BrokerIO provides a set of features to manage and distribute requests to multiple Skills:

- **Quota System**: Limit the number of requests a client can make
- **NoSQL Database**: Store the results of the Skills in a NoSQL database (inclusive donation feature)
- **Authentication**: Secure the access to the BrokerIO API via Role based access control (RBAC)
- **CLI**: Manage the BrokerIO and the available Skills via the command line
- **Logging**: Log all requests and responses to the BrokerIO API
- **Build-in Skills**: Provide a set of build-in Skills to get started
- **Docker Environment**: Run the BrokerIO in a Docker container

## Contact

_Maintainers:_

* Dennis Zyska (dennis.zyska@tu-darmstadt.de)

_Contributors:_

* Nils Dycke (nils.dycke@tu-darmstadt.de)

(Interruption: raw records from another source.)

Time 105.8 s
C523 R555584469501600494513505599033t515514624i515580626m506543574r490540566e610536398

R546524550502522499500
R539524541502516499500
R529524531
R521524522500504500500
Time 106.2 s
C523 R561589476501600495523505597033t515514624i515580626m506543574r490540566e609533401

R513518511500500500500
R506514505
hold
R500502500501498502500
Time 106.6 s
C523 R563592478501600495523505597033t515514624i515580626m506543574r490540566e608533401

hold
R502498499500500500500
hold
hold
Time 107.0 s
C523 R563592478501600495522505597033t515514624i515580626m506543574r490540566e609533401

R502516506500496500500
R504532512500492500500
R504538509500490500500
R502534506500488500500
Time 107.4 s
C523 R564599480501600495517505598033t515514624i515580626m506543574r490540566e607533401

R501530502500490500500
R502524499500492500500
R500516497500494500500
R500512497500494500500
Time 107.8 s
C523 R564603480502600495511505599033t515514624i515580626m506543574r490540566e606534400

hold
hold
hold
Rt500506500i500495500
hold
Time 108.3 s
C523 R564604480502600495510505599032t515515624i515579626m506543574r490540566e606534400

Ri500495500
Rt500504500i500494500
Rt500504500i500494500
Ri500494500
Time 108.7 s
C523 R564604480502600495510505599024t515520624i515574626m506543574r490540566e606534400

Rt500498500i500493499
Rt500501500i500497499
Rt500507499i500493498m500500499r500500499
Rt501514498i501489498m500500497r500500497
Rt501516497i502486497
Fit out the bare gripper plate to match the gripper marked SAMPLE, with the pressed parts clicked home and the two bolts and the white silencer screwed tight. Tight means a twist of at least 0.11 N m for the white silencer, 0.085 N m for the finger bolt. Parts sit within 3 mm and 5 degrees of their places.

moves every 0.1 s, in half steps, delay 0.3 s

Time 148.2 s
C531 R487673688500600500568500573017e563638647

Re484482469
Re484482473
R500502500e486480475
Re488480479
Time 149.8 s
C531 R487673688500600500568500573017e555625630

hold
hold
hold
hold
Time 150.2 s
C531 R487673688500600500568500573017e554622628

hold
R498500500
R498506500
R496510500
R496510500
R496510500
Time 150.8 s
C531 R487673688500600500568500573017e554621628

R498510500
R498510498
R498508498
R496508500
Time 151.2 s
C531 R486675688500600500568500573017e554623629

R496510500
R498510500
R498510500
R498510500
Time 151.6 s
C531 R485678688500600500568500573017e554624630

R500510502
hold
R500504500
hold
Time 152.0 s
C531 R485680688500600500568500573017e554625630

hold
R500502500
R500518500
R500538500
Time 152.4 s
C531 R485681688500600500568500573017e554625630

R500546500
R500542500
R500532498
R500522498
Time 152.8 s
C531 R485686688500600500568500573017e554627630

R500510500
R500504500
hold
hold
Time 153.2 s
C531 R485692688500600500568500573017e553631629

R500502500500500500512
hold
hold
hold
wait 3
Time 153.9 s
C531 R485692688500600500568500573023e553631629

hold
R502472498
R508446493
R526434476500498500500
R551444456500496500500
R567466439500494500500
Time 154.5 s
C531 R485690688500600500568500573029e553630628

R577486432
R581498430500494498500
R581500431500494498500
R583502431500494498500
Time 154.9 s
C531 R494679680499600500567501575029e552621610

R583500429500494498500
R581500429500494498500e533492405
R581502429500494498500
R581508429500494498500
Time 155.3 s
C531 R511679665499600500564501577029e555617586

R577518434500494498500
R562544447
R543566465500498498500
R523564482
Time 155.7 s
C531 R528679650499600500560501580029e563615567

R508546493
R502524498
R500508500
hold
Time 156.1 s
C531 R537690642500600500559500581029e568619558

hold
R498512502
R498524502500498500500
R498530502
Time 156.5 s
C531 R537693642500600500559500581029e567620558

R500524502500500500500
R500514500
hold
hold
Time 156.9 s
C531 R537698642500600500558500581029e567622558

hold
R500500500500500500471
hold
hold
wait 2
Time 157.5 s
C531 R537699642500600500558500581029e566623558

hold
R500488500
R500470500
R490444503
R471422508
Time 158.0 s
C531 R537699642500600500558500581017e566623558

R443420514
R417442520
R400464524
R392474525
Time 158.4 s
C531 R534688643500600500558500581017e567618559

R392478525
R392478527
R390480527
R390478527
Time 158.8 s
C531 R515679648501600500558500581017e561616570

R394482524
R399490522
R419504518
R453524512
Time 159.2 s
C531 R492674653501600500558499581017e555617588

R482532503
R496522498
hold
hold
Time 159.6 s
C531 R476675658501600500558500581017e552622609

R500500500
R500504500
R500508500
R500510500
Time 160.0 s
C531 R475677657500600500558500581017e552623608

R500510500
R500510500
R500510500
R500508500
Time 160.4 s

Don't hesitate to send us an e-mail or report an issue, if something is broken (and it shouldn't be) or if you have
further questions.

https://www.ukp.tu-darmstadt.de \
https://www.tu-darmstadt.de

### Citation

If you use this software, please cite the following paper:

```bibtex
@inproceedings{zyska-etal-2023-care,
    title = "{CARE}: Collaborative {AI}-Assisted Reading Environment",
    author = "Zyska, Dennis  and
      Dycke, Nils  and
      Buchmann, Jan  and
      Kuznetsov, Ilia  and
      Gurevych, Iryna",
    booktitle = "Proceedings of the 61st Annual Meeting of the Association for Computational Linguistics (Volume 3: System Demonstrations)",
    month = jul,
    year = "2023",
    address = "Toronto, Canada",
    publisher = "Association for Computational Linguistics",
    url = "https://aclanthology.org/2023.acl-demo.28",
    doi = "10.18653/v1/2023.acl-demo.28",
    pages = "291--303",
    abstract = "Recent years have seen impressive progress in AI-assisted writing, yet the developments in AI-assisted reading are lacking. We propose inline commentary as a natural vehicle for AI-based reading assistance, and present CARE: the first open integrated platform for the study of inline commentary and reading. CARE facilitates data collection for inline commentaries in a commonplace collaborative reading environment, and provides a framework for enhancing reading with NLP-based assistance, such as text classification, generation or question answering. The extensible behavioral logging allows unique insights into the reading and commenting behavior, and flexible configuration makes the platform easy to deploy in new scenarios. To evaluate CARE in action, we apply the platform in a user study dedicated to scholarly peer review. CARE facilitates the data collection and study of inline commentary in NLP, extrinsic evaluation of NLP assistance, and application prototyping. We invite the community to explore and build upon the open source implementation of CARE.Github Repository: \url{https://github.com/UKPLab/CAREPublic} Live Demo: \url{https://care.ukp.informatik.tu-darmstadt.de}",
}
```

### Disclaimer

This repository contains experimental software and is published for the sole purpose of giving additional background
details on the respective publication.\
The software is only tested on unix systems and is not guaranteed to work on other operating systems.